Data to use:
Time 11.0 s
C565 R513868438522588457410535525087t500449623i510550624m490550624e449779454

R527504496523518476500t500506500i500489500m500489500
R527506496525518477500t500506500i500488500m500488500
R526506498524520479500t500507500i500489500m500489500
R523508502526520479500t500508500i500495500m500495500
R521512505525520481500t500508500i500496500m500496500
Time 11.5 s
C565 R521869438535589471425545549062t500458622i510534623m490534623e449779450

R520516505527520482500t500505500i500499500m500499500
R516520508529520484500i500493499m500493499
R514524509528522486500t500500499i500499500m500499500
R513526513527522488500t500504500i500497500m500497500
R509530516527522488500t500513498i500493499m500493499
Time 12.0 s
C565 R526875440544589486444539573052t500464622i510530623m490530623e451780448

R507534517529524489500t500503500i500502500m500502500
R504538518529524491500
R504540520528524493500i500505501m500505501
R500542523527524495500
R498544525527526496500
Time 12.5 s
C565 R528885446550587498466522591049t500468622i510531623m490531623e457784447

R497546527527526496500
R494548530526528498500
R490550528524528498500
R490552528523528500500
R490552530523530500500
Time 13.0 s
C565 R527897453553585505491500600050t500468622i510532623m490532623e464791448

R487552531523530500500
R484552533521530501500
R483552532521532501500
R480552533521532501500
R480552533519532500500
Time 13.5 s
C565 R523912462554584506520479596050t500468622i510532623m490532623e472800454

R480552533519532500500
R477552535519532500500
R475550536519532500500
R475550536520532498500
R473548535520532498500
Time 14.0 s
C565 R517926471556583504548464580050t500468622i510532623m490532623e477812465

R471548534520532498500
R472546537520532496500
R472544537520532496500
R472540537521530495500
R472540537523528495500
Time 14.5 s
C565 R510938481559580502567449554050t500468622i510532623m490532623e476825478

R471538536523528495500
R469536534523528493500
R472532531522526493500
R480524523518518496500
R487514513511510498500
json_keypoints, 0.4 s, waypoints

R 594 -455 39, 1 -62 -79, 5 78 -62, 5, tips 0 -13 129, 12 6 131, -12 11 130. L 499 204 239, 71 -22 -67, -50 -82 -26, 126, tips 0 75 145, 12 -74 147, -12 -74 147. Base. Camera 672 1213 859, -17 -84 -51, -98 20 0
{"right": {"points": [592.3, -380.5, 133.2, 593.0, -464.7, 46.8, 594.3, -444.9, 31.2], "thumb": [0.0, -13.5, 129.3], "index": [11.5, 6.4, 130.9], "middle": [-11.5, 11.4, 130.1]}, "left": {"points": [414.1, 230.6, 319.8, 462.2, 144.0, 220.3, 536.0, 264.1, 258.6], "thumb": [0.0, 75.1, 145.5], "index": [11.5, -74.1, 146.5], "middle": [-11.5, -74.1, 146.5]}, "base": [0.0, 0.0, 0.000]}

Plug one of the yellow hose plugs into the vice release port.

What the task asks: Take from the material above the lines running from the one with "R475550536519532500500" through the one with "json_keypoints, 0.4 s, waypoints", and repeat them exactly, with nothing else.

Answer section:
R475550536519532500500
R475550536520532498500
R473548535520532498500
Time 14.0 s
C565 R517926471556583504548464580050t500468622i510532623m490532623e477812465

R471548534520532498500
R472546537520532496500
R472544537520532496500
R472540537521530495500
R472540537523528495500
Time 14.5 s
C565 R510938481559580502567449554050t500468622i510532623m490532623e476825478

R471538536523528495500
R469536534523528493500
R472532531522526493500
R480524523518518496500
R487514513511510498500
json_keypoints, 0.4 s, waypoints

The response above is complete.